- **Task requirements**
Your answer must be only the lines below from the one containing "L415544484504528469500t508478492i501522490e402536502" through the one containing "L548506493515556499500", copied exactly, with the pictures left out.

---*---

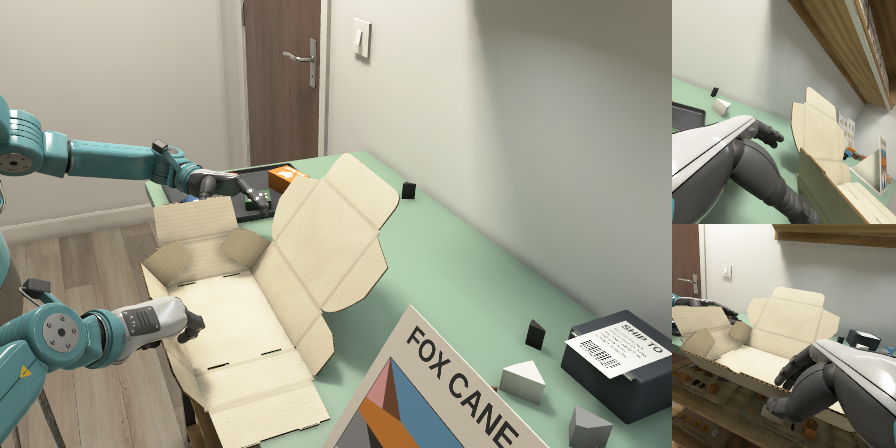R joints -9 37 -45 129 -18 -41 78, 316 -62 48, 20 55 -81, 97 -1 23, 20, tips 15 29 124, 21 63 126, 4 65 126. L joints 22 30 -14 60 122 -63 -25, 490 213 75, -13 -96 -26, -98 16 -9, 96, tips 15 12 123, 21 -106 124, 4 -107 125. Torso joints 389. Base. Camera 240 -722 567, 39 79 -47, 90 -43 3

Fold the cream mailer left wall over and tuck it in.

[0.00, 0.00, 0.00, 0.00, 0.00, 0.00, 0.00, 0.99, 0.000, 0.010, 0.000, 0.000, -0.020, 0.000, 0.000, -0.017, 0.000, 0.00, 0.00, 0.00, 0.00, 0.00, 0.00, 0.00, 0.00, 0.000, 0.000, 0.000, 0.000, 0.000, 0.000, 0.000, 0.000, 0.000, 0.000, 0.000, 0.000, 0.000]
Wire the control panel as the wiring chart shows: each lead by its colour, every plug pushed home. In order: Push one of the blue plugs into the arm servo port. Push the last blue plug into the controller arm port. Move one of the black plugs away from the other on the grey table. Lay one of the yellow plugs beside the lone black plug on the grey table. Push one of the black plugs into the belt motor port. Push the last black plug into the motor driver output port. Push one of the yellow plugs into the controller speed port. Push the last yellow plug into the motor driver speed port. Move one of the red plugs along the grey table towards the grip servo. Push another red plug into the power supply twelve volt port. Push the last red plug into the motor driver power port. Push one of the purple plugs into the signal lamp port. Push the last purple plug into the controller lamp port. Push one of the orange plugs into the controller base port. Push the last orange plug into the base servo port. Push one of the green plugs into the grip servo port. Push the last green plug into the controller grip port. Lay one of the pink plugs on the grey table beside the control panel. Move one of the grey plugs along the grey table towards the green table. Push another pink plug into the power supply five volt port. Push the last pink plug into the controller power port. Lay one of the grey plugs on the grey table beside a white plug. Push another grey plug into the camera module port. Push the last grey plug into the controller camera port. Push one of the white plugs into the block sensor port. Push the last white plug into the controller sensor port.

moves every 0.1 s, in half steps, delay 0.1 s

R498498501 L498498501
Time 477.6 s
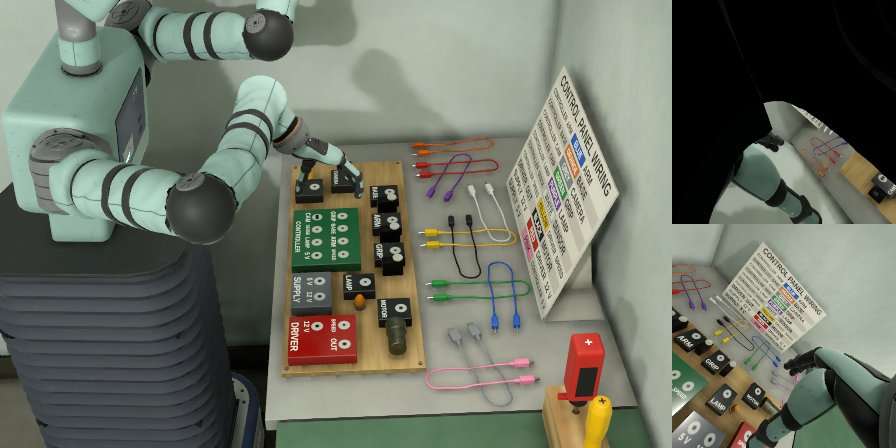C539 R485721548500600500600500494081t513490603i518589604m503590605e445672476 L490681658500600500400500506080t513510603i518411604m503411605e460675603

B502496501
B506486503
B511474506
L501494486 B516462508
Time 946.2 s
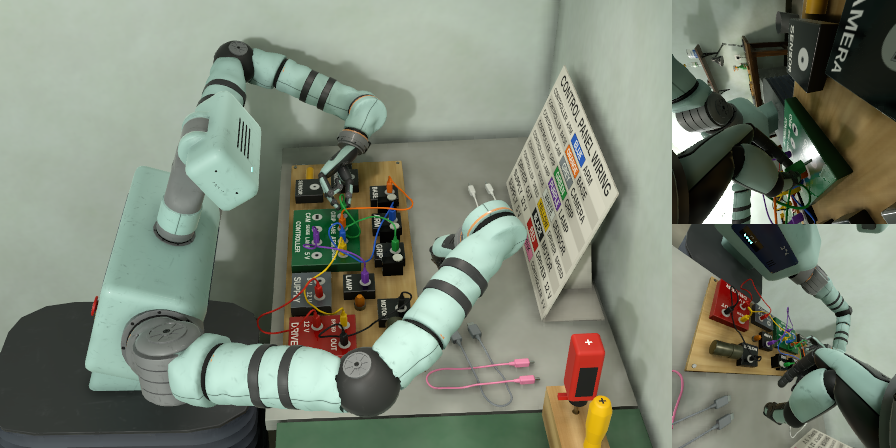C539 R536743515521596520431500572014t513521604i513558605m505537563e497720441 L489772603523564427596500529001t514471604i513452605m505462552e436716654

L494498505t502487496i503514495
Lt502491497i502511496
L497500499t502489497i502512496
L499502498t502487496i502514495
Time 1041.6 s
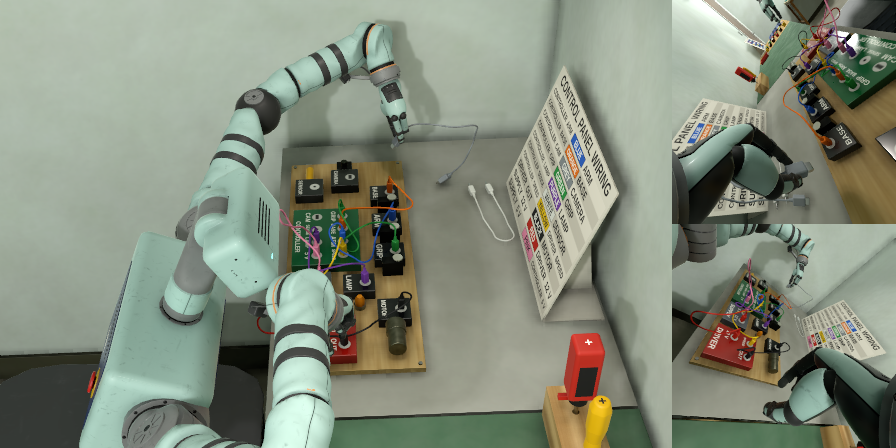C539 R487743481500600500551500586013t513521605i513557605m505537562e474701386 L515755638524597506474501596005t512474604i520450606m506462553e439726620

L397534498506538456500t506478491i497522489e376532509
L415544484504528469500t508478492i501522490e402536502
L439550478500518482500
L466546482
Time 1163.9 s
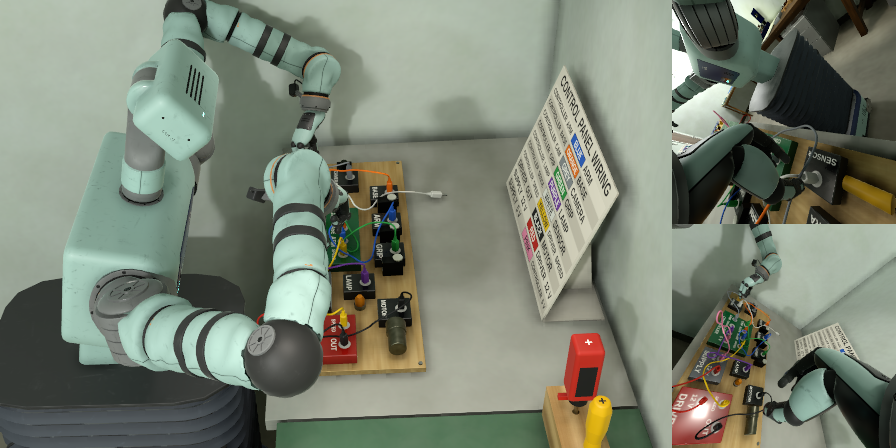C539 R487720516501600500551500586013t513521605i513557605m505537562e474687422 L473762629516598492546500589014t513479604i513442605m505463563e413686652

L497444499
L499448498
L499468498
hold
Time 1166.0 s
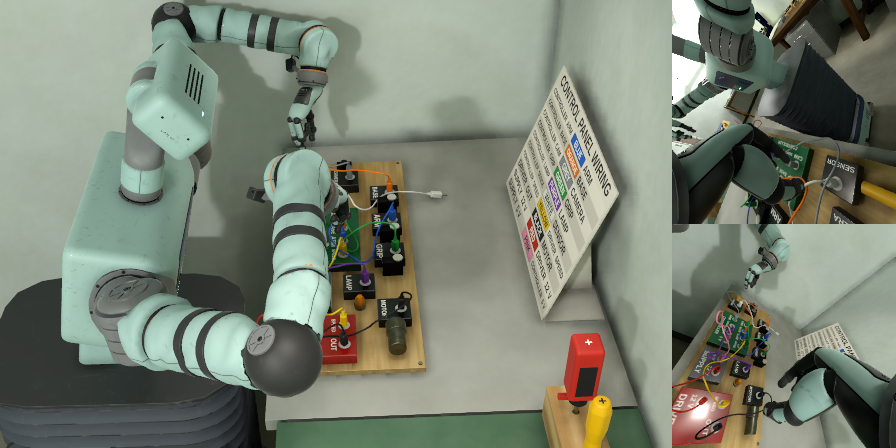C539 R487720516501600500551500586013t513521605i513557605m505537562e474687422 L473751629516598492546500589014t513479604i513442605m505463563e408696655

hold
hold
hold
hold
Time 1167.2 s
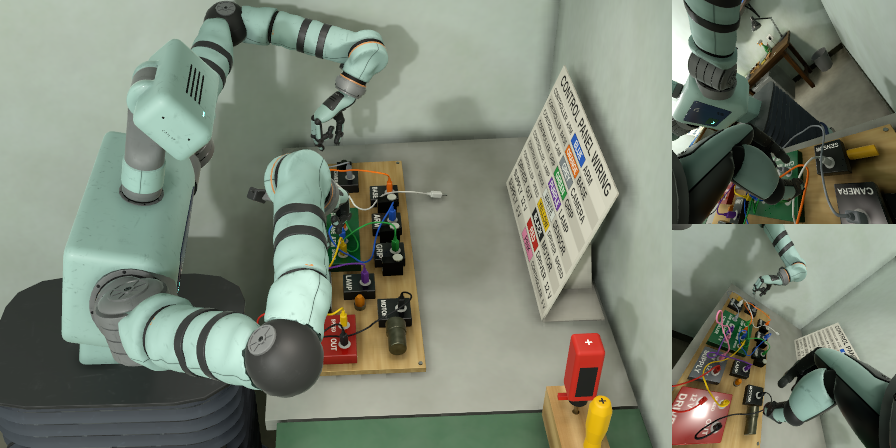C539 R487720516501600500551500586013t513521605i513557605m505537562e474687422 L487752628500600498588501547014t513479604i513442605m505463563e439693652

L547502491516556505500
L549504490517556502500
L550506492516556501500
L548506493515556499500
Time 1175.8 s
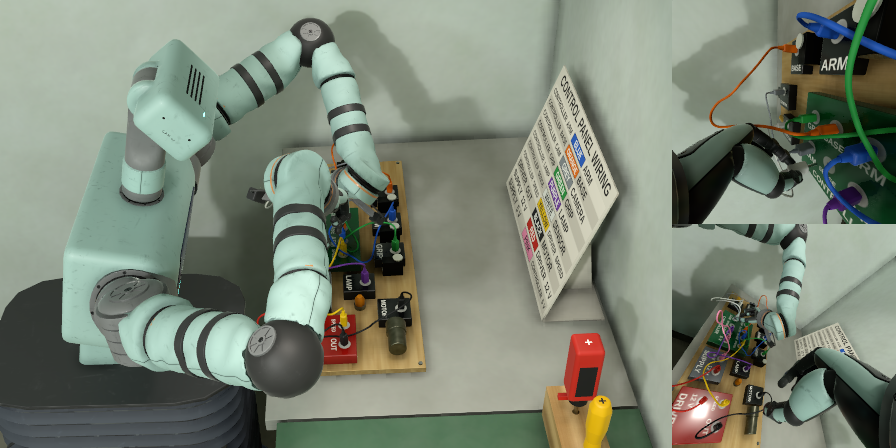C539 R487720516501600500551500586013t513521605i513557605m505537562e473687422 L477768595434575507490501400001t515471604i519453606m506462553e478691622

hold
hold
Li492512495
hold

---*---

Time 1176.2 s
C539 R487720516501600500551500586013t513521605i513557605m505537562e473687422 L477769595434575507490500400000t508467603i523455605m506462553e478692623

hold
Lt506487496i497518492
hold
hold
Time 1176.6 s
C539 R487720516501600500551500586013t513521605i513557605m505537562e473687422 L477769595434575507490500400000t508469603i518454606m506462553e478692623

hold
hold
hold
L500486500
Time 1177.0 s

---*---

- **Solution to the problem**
L415544484504528469500t508478492i501522490e402536502
L439550478500518482500
L466546482
Time 1163.9 s
C539 R487720516501600500551500586013t513521605i513557605m505537562e474687422 L473762629516598492546500589014t513479604i513442605m505463563e413686652

L497444499
L499448498
L499468498
hold
Time 1166.0 s
C539 R487720516501600500551500586013t513521605i513557605m505537562e474687422 L473751629516598492546500589014t513479604i513442605m505463563e408696655

hold
hold
hold
hold
Time 1167.2 s
C539 R487720516501600500551500586013t513521605i513557605m505537562e474687422 L487752628500600498588501547014t513479604i513442605m505463563e439693652

L547502491516556505500
L549504490517556502500
L550506492516556501500
L548506493515556499500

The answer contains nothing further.